The demonstration on April 1, [1981] was very massive, as is known from history, from the photographs you have seen. They first chased us with tear gas to disperse us along the road above the assembly, behind the theater. Then we gathered again and went out behind where Skanderbeg Square is now, and we stayed for hours. Chanting. Eventually, they again threw tear gas at us. They dispersed us. On April 2, it continued above the Student Canteen. Singing, chanting, and the road was under construction. The large sewage pipes, the male students… the police were below at the Student Canteen, and we were rolling the pipes down.
[…] On April 11, we then went to visit my father [in prison] in Mitrovica. Because at that time, he was in Mitrovica. On May 1, they came to arrest me, in ‘81. I didn’t want to at first, since I wasn’t at home, I got the news about the house search and stayed at my uncle’s. Then I went into hiding until August 4, [1981]. I tried, with a few, to leave abroad. The goal was to get a fake passport, but I couldn’t secure one. On August 3, I decided, I said, I’m going to prison, let them sentence me and I’ll serve the sentence because I can’t live underground.

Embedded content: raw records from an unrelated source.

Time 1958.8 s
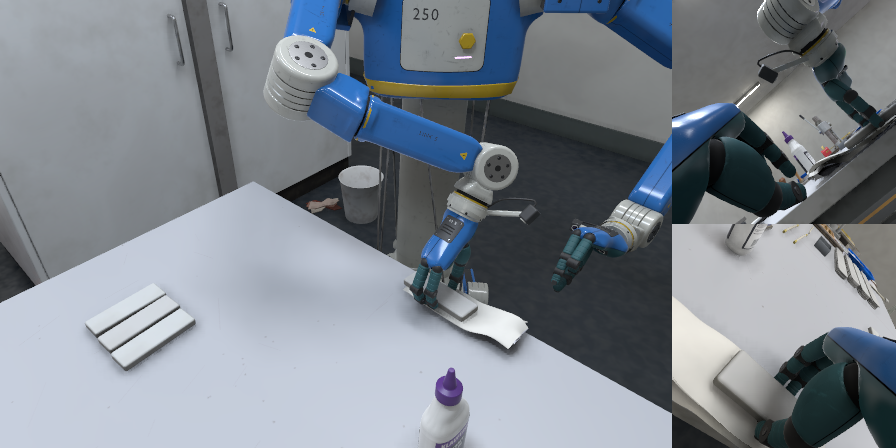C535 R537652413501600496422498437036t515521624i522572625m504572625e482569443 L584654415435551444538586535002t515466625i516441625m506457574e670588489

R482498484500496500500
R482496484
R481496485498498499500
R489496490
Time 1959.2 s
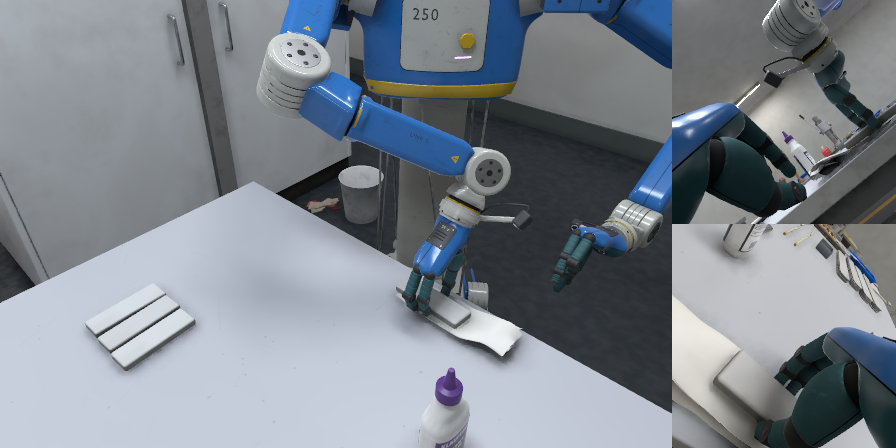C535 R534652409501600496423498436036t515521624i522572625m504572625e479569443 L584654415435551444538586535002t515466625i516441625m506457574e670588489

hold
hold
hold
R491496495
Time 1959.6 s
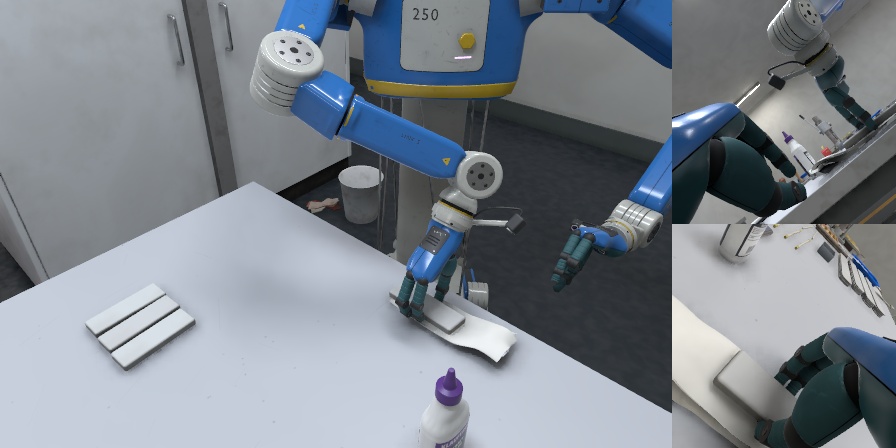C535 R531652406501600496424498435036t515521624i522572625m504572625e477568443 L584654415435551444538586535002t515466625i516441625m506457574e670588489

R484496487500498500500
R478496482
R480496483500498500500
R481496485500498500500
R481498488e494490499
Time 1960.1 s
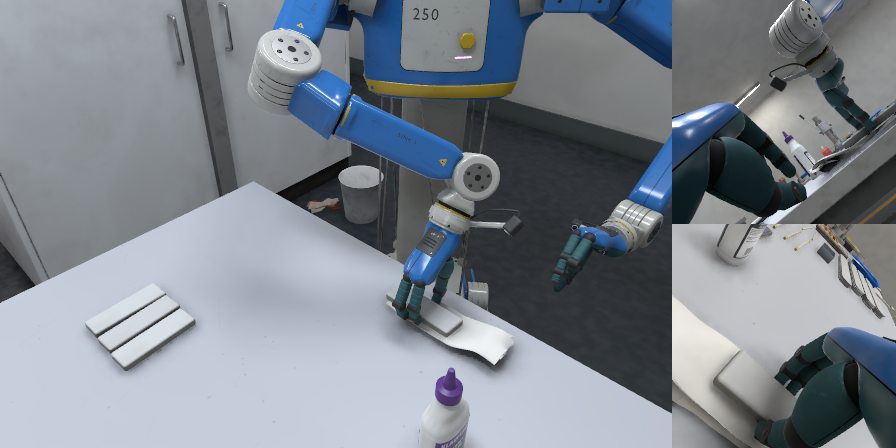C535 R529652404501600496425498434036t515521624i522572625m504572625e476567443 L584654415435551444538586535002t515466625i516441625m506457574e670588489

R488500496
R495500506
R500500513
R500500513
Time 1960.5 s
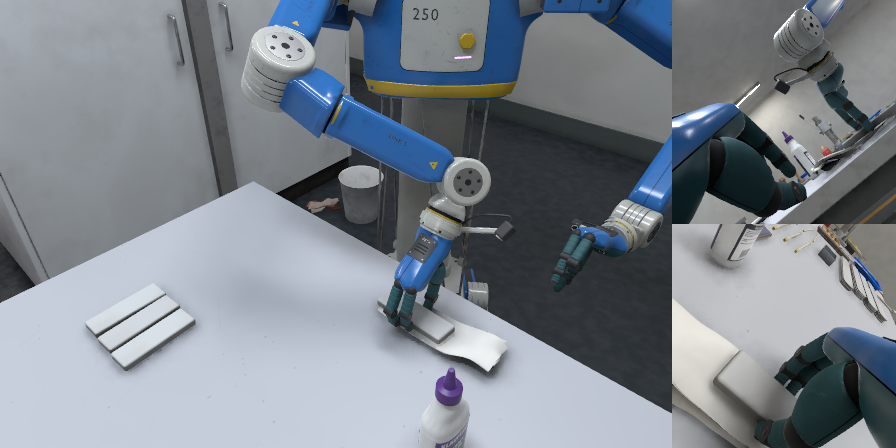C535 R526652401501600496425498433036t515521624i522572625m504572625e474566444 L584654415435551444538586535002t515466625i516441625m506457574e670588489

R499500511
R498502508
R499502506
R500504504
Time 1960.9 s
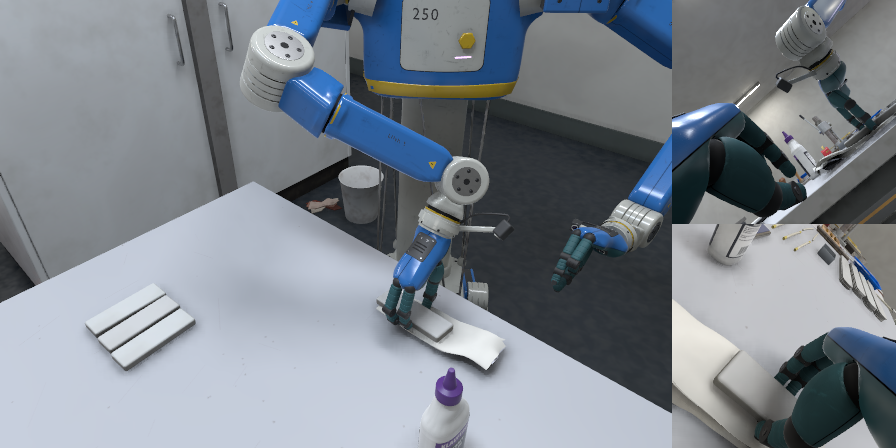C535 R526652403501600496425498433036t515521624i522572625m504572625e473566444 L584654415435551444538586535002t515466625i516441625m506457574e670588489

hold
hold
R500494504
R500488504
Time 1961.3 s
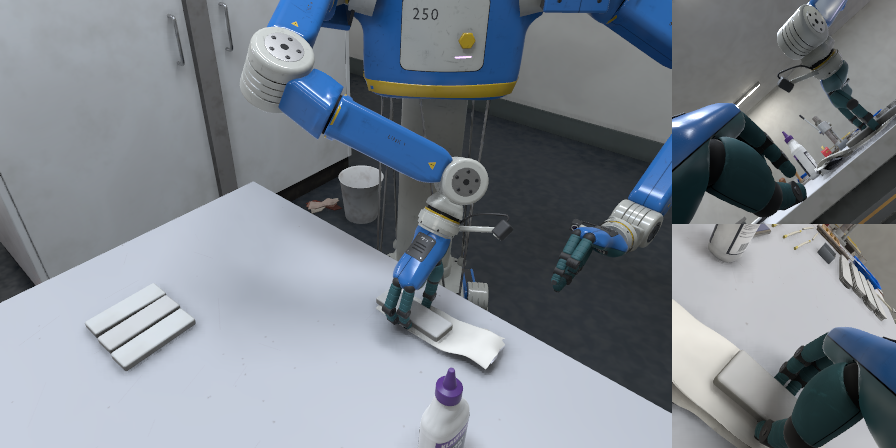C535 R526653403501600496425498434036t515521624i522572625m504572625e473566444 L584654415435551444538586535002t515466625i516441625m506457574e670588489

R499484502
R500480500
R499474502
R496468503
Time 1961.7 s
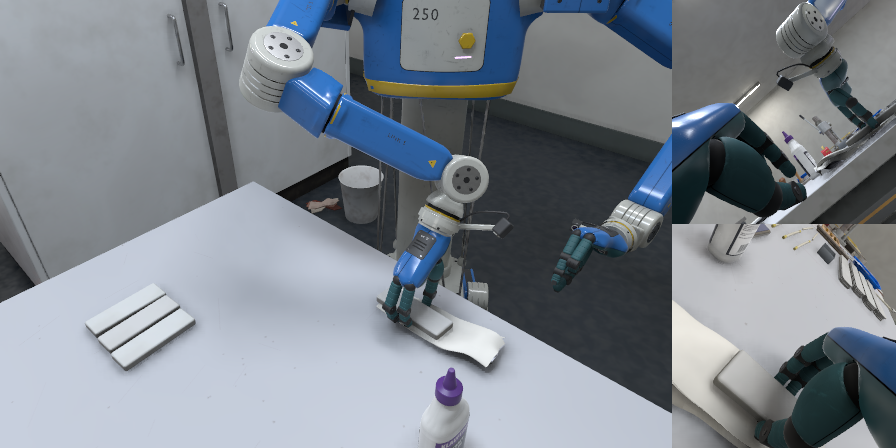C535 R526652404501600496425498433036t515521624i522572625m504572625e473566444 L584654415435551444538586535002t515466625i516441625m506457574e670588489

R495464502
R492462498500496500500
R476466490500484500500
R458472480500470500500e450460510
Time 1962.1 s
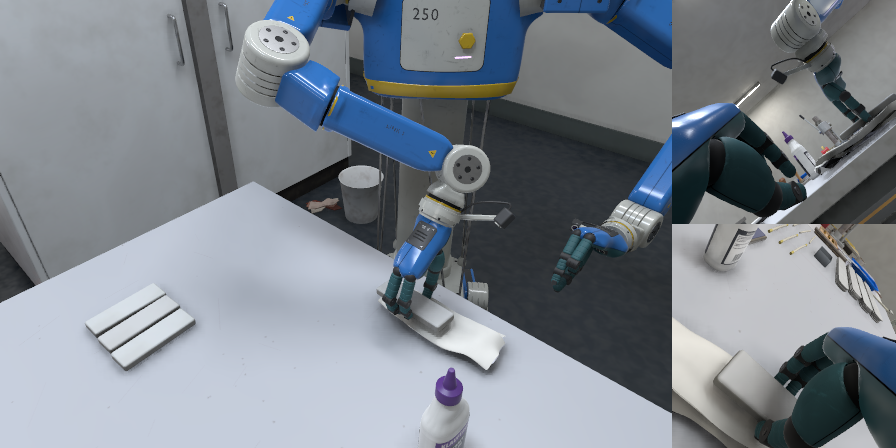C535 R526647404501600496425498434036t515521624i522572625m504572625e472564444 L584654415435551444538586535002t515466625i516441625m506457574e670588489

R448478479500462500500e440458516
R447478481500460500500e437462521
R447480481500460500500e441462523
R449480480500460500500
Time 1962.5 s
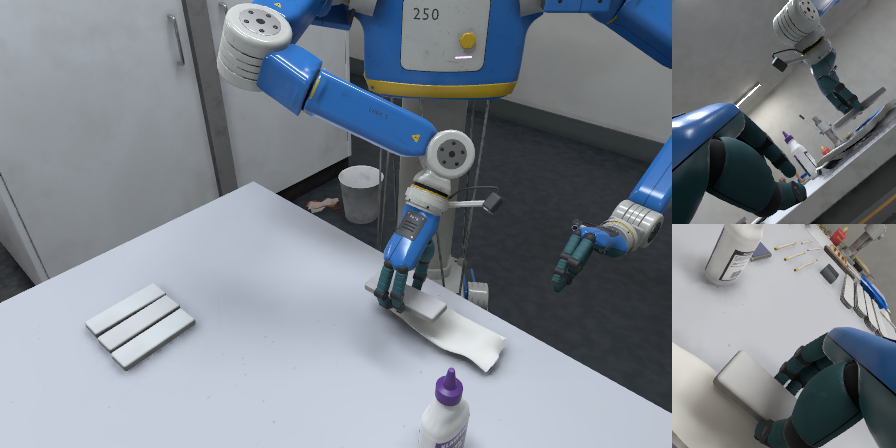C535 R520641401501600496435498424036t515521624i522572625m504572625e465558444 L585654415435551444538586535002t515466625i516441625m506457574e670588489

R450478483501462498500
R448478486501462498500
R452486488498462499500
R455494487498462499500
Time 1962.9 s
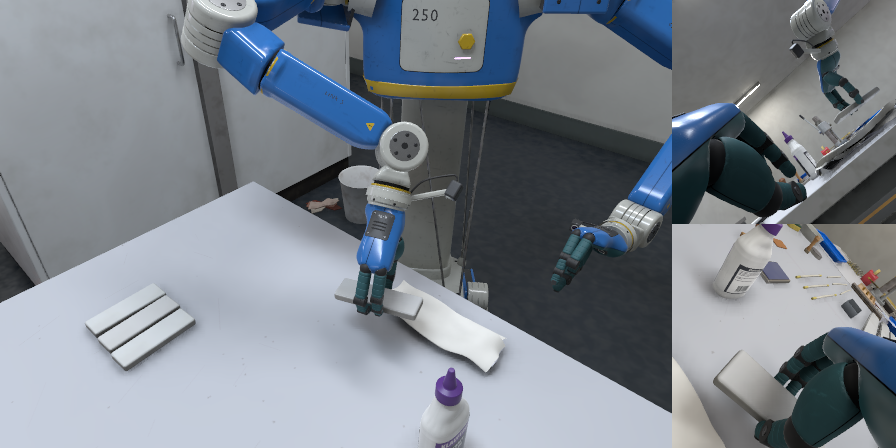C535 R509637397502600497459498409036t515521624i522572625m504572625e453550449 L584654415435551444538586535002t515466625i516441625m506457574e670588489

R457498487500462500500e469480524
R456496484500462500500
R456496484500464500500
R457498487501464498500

Hidajete Osmani Bytyqi was born in 1957 in Makresh, Artana Municipality. In 1975-1976, she studied at the University of Pristina, Faculty of Albanian Language and Literature. She was imprisoned in 1981 due to her political activism and was sentenced to two years in prison. In 1995, she was employed as a teacher at the “Fadil Hisari” school in Prizren. After the war, she worked at the “Hysen Rexhepi” primary school, from where she retired. Ms. Osmani Bytyqi lives with her family in Prizren.